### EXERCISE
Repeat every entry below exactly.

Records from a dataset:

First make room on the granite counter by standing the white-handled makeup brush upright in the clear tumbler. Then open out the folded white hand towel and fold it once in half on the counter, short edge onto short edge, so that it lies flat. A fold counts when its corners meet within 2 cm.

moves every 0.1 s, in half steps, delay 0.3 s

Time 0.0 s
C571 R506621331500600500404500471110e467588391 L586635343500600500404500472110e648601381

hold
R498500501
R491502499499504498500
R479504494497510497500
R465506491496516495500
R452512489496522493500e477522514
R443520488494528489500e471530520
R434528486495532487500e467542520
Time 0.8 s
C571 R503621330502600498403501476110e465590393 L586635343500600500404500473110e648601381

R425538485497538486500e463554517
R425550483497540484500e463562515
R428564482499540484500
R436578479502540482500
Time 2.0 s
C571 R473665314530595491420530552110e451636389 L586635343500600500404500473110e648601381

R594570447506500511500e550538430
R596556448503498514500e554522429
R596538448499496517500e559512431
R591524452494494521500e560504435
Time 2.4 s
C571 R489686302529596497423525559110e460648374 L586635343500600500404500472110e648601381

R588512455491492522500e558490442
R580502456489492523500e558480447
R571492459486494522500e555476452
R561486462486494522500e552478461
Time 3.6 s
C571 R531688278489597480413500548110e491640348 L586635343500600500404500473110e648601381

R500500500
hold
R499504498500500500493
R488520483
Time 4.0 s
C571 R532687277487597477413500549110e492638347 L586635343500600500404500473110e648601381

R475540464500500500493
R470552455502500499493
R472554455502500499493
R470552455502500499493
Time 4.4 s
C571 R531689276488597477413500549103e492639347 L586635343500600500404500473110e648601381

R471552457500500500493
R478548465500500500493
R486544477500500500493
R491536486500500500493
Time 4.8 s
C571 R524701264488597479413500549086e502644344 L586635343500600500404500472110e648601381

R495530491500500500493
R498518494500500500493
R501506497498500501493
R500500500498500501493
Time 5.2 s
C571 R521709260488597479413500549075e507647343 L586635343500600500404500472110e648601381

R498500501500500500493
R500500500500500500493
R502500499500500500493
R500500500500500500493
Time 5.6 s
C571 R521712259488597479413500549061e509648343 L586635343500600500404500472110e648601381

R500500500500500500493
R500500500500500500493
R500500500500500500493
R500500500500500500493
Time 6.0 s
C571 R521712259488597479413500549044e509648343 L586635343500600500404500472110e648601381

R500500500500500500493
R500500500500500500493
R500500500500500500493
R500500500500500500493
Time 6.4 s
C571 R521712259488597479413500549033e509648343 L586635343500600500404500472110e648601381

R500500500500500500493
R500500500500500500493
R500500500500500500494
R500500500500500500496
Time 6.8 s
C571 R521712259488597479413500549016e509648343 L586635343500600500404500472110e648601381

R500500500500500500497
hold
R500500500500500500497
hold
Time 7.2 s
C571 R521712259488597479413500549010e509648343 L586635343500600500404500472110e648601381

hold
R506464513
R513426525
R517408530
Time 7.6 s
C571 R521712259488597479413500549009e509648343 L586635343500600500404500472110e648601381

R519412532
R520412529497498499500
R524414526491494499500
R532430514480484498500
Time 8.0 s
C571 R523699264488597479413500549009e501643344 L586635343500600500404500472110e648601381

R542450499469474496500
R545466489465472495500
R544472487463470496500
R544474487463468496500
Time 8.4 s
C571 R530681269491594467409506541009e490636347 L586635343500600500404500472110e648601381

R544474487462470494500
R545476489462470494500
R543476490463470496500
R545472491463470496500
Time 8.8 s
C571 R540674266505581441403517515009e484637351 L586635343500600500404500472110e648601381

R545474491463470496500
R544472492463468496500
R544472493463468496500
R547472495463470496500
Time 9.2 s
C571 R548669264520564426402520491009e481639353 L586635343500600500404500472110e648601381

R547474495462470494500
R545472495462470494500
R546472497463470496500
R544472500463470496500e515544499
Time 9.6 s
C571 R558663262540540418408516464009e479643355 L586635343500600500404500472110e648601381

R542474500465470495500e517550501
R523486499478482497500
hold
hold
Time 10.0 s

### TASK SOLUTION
First make room on the granite counter by standing the white-handled makeup brush upright in the clear tumbler. Then open out the folded white hand towel and fold it once in half on the counter, short edge onto short edge, so that it lies flat. A fold counts when its corners meet within 2 cm.

moves every 0.1 s, in half steps, delay 0.3 s

Time 0.0 s
C571 R506621331500600500404500471110e467588391 L586635343500600500404500472110e648601381

hold
R498500501
R491502499499504498500
R479504494497510497500
R465506491496516495500
R452512489496522493500e477522514
R443520488494528489500e471530520
R434528486495532487500e467542520
Time 0.8 s
C571 R503621330502600498403501476110e465590393 L586635343500600500404500473110e648601381

R425538485497538486500e463554517
R425550483497540484500e463562515
R428564482499540484500
R436578479502540482500
Time 2.0 s
C571 R473665314530595491420530552110e451636389 L586635343500600500404500473110e648601381

R594570447506500511500e550538430
R596556448503498514500e554522429
R596538448499496517500e559512431
R591524452494494521500e560504435
Time 2.4 s
C571 R489686302529596497423525559110e460648374 L586635343500600500404500472110e648601381

R588512455491492522500e558490442
R580502456489492523500e558480447
R571492459486494522500e555476452
R561486462486494522500e552478461
Time 3.6 s
C571 R531688278489597480413500548110e491640348 L586635343500600500404500473110e648601381

R500500500
hold
R499504498500500500493
R488520483
Time 4.0 s
C571 R532687277487597477413500549110e492638347 L586635343500600500404500473110e648601381

R475540464500500500493
R470552455502500499493
R472554455502500499493
R470552455502500499493
Time 4.4 s
C571 R531689276488597477413500549103e492639347 L586635343500600500404500473110e648601381

R471552457500500500493
R478548465500500500493
R486544477500500500493
R491536486500500500493
Time 4.8 s
C571 R524701264488597479413500549086e502644344 L586635343500600500404500472110e648601381

R495530491500500500493
R498518494500500500493
R501506497498500501493
R500500500498500501493
Time 5.2 s
C571 R521709260488597479413500549075e507647343 L586635343500600500404500472110e648601381

R498500501500500500493
R500500500500500500493
R502500499500500500493
R500500500500500500493
Time 5.6 s
C571 R521712259488597479413500549061e509648343 L586635343500600500404500472110e648601381

R500500500500500500493
R500500500500500500493
R500500500500500500493
R500500500500500500493
Time 6.0 s
C571 R521712259488597479413500549044e509648343 L586635343500600500404500472110e648601381

R500500500500500500493
R500500500500500500493
R500500500500500500493
R500500500500500500493
Time 6.4 s
C571 R521712259488597479413500549033e509648343 L586635343500600500404500472110e648601381

R500500500500500500493
R500500500500500500493
R500500500500500500494
R500500500500500500496
Time 6.8 s
C571 R521712259488597479413500549016e509648343 L586635343500600500404500472110e648601381

R500500500500500500497
hold
R500500500500500500497
hold
Time 7.2 s
C571 R521712259488597479413500549010e509648343 L586635343500600500404500472110e648601381

hold
R506464513
R513426525
R517408530
Time 7.6 s
C571 R521712259488597479413500549009e509648343 L586635343500600500404500472110e648601381

R519412532
R520412529497498499500
R524414526491494499500
R532430514480484498500
Time 8.0 s
C571 R523699264488597479413500549009e501643344 L586635343500600500404500472110e648601381

R542450499469474496500
R545466489465472495500
R544472487463470496500
R544474487463468496500
Time 8.4 s
C571 R530681269491594467409506541009e490636347 L586635343500600500404500472110e648601381

R544474487462470494500
R545476489462470494500
R543476490463470496500
R545472491463470496500
Time 8.8 s
C571 R540674266505581441403517515009e484637351 L586635343500600500404500472110e648601381

R545474491463470496500
R544472492463468496500
R544472493463468496500
R547472495463470496500
Time 9.2 s
C571 R548669264520564426402520491009e481639353 L586635343500600500404500472110e648601381

R547474495462470494500
R545472495462470494500
R546472497463470496500
R544472500463470496500e515544499
Time 9.6 s
C571 R558663262540540418408516464009e479643355 L586635343500600500404500472110e648601381

R542474500465470495500e517550501
R523486499478482497500
hold
hold
Time 10.0 s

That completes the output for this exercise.